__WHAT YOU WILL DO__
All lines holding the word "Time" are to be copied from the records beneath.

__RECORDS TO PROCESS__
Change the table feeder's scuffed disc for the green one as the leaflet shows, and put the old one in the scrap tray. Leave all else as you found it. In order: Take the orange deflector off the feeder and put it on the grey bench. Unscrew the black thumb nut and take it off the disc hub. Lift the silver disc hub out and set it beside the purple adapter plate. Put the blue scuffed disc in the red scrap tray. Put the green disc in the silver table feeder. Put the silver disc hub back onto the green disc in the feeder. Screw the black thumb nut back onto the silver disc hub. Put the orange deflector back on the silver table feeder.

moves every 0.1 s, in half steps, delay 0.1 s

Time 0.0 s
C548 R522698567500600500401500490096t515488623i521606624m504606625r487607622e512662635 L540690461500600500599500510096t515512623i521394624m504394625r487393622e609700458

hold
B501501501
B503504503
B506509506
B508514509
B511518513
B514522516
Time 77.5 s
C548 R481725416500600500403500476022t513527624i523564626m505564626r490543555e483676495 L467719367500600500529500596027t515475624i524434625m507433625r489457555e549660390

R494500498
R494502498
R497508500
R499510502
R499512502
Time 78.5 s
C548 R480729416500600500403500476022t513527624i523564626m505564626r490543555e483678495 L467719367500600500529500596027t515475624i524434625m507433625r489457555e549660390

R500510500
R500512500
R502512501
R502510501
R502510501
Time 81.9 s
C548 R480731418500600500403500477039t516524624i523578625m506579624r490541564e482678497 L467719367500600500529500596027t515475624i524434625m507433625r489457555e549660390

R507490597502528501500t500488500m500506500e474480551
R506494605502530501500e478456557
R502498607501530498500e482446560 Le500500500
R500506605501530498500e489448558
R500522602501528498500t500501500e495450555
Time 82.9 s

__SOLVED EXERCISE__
Time 0.0 s
Time 77.5 s
Time 78.5 s
Time 81.9 s
Time 82.9 s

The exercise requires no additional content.